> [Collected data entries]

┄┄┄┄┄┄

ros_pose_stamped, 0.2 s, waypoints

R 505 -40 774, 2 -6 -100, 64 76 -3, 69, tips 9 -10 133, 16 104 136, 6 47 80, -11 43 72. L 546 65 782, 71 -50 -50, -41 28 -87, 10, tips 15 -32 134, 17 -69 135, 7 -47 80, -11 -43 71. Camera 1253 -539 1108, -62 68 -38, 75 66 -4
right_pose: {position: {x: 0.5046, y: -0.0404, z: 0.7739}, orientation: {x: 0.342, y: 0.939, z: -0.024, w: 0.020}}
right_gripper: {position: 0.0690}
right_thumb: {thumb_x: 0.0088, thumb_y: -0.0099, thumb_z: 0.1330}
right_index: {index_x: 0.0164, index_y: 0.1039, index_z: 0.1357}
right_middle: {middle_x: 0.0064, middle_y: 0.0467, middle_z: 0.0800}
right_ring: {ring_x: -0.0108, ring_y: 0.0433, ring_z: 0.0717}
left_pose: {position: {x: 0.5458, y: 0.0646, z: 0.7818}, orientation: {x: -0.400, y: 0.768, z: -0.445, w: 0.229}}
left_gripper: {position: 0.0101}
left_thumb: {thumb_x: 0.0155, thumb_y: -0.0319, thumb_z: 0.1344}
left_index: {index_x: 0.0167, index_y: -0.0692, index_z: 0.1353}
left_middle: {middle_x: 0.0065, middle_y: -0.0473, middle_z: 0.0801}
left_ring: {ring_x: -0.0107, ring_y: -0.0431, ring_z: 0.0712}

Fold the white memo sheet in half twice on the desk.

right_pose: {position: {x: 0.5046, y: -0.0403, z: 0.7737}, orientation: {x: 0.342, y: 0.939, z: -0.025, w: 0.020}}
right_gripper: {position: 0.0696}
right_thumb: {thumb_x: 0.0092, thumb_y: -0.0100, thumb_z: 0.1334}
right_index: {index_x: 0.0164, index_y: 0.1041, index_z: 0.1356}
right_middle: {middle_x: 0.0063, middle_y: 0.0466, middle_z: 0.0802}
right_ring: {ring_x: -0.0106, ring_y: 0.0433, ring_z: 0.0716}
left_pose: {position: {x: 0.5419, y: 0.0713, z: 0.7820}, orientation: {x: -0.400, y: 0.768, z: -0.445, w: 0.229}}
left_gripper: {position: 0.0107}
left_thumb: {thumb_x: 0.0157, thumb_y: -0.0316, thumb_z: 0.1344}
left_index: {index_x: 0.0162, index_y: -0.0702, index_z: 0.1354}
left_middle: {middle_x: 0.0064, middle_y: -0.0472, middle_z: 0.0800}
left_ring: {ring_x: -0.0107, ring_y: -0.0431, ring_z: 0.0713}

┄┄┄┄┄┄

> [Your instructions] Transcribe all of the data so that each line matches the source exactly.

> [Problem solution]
ros_pose_stamped, 0.2 s, waypoints

R 505 -40 774, 2 -6 -100, 64 76 -3, 69, tips 9 -10 133, 16 104 136, 6 47 80, -11 43 72. L 546 65 782, 71 -50 -50, -41 28 -87, 10, tips 15 -32 134, 17 -69 135, 7 -47 80, -11 -43 71. Camera 1253 -539 1108, -62 68 -38, 75 66 -4
right_pose: {position: {x: 0.5046, y: -0.0404, z: 0.7739}, orientation: {x: 0.342, y: 0.939, z: -0.024, w: 0.020}}
right_gripper: {position: 0.0690}
right_thumb: {thumb_x: 0.0088, thumb_y: -0.0099, thumb_z: 0.1330}
right_index: {index_x: 0.0164, index_y: 0.1039, index_z: 0.1357}
right_middle: {middle_x: 0.0064, middle_y: 0.0467, middle_z: 0.0800}
right_ring: {ring_x: -0.0108, ring_y: 0.0433, ring_z: 0.0717}
left_pose: {position: {x: 0.5458, y: 0.0646, z: 0.7818}, orientation: {x: -0.400, y: 0.768, z: -0.445, w: 0.229}}
left_gripper: {position: 0.0101}
left_thumb: {thumb_x: 0.0155, thumb_y: -0.0319, thumb_z: 0.1344}
left_index: {index_x: 0.0167, index_y: -0.0692, index_z: 0.1353}
left_middle: {middle_x: 0.0065, middle_y: -0.0473, middle_z: 0.0801}
left_ring: {ring_x: -0.0107, ring_y: -0.0431, ring_z: 0.0712}

Fold the white memo sheet in half twice on the desk.

right_pose: {position: {x: 0.5046, y: -0.0403, z: 0.7737}, orientation: {x: 0.342, y: 0.939, z: -0.025, w: 0.020}}
right_gripper: {position: 0.0696}
right_thumb: {thumb_x: 0.0092, thumb_y: -0.0100, thumb_z: 0.1334}
right_index: {index_x: 0.0164, index_y: 0.1041, index_z: 0.1356}
right_middle: {middle_x: 0.0063, middle_y: 0.0466, middle_z: 0.0802}
right_ring: {ring_x: -0.0106, ring_y: 0.0433, ring_z: 0.0716}
left_pose: {position: {x: 0.5419, y: 0.0713, z: 0.7820}, orientation: {x: -0.400, y: 0.768, z: -0.445, w: 0.229}}
left_gripper: {position: 0.0107}
left_thumb: {thumb_x: 0.0157, thumb_y: -0.0316, thumb_z: 0.1344}
left_index: {index_x: 0.0162, index_y: -0.0702, index_z: 0.1354}
left_middle: {middle_x: 0.0064, middle_y: -0.0472, middle_z: 0.0800}
left_ring: {ring_x: -0.0107, ring_y: -0.0431, ring_z: 0.0713}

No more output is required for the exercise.